Hello les blogos ! Blogose mademoiselle ou blogose madame ?

 

Mademoiselle,

Très chère mademoiselle,

 

A peine morte, vous me manquez déjà.

Votre titre, mille fois honoré, versifié par les plus grands poètes, vous allait comme un gant vénitien en soie noire que dame Gilda jadis dégantait d'un sourire concupiscent. Et vous voilà désormais dévêtue. Certes dénudée seulement d'un titre mais de quelle douce distinction et de quelle sensualité ! Avec une quantité syllabique parfaite, ni trop courte, ni trop longue, et que l'on pouvait susurrer d'un seul souffle en prenant soin de battre légèrement les deux L ultimes et aériens, bien que liquides selon l'intitulé. Notez également l'incomparable maîtrise des pieds, quatre, deux et deux, ainsi que de l'égalité des voyelles et des consonnes, six et six. Vous êtes, devrais-je dire vous étiez, l'égale perfection d'une sonorité charnelle et naturelle.

Mademoiselle. Mademoiselle. Mademoiselle. Je veux encore le murmurer intimement et indéfiniment. Jusqu'au trouble. Tout comme Proust quand il écrivait : " L'incertitude où j'étais s'il fallait lui dire madame ou mademoiselle me fit rougir." Oui chère disparue, c'est de cette incertitude que naissait votre troublant charme. Mademoiselle. Quant à votre étymologie, elle est toute aussi singulière. Vous venez de demoiselle, et vous êtes née en 1080. Une vieille dame en quelque sorte. Par la suite, on vous a rajoutée l'adjectif possessif ma, comme pour mieux vous convoiter et vous posséder. Ah ! ma demoiselle !

Molière, notre plus grand écrivain, vous a louée bien des fois. Vous lui faisiez trop d'honneur. Un honneur partagé et subjectif. Car on vous présumait célibataire. On l'augurait seulement. Et comment le savoir si ce n'était en vous nommant !? Il fallait vous voir alors, soit décliner la distinction, en insistant sur des syllabes plus dures qu'elles ne paraissaient et en proclamant un "madame" assez sec, soit en inclinant la tête et en souriant avec une pointe de défi. Sachez-le, on vous désirait par ce seul vocable, nourri d'espoir.

Désormais vous voilà engloutie dans le titre de madame, indifférent et confus. Plus tout à fait unique.
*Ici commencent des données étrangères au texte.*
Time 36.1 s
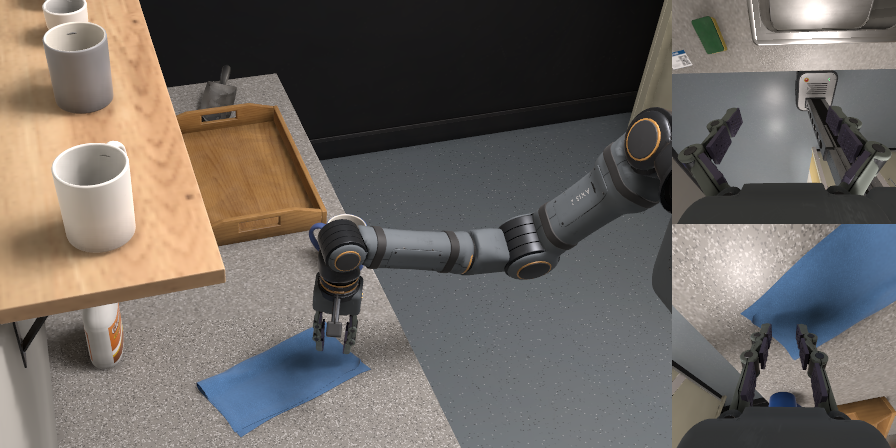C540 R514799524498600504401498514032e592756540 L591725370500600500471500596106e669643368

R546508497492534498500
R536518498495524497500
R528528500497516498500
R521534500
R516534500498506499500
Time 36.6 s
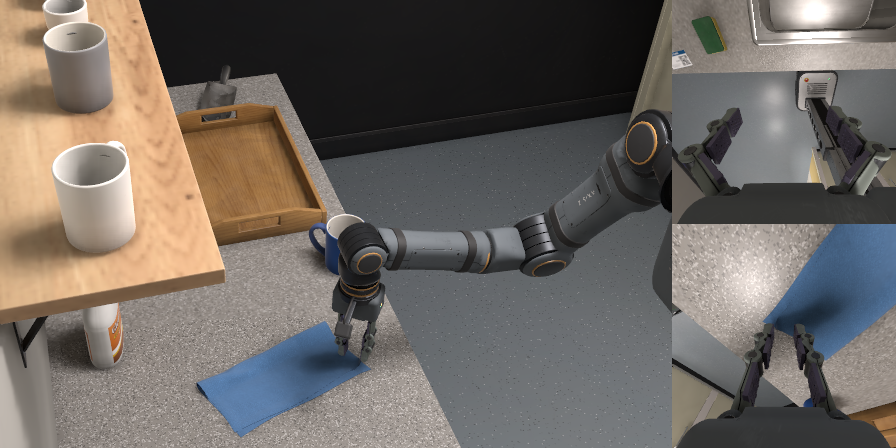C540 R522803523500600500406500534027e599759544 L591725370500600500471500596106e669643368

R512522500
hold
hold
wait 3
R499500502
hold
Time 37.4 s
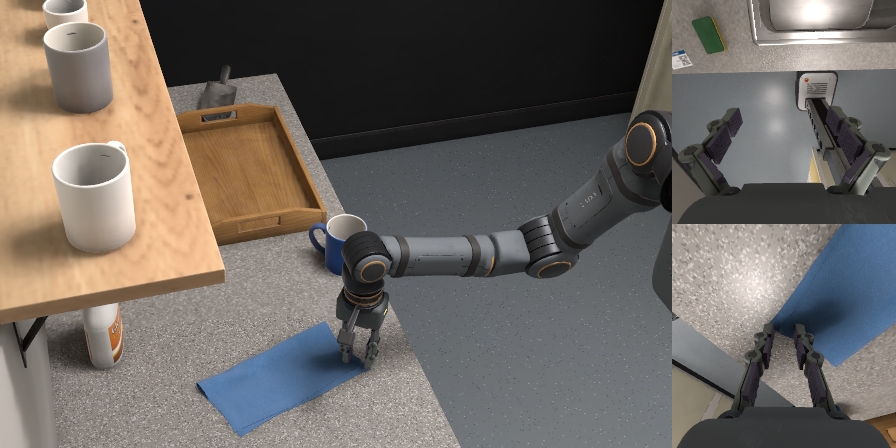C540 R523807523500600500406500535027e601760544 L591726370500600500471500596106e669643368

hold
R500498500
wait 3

Oh certes, je connais vos arguments à cette volonté de gommer ainsi la différence. L'homme il est vrai n'est pas tendre à votre égard, c'est un doux euphémisme. A cette seule évocation légère, ce mademoiselle tant délicat, il fallait le voir sourire niaisement, avec une avidité quelque peu sournoise et lascive, son petit cerveau se mettant en branle pour vous désigner comme cible à atteindre. Je le connais cet homme, j'en suis moi-même un. Et il m'est arrivé d'agir de la sorte. J'en ai vu d'autres qui gonflaient le torse, comme un vieux lion de mer, avant de vous gonfler à votre tour, au sens figuré. Certes.

Mais tout cela est terminé. L'affaire est close depuis hier soir. Et au lieu d'associer comme pour vous, au titre monsieur un damoiseau peut-être incorrect, vous voilà délestée d'un atout merveilleux et historique.

Adieu donc mademoiselle. Je vous aimais bien.

Mademoiselle.

Encore une dernière fois...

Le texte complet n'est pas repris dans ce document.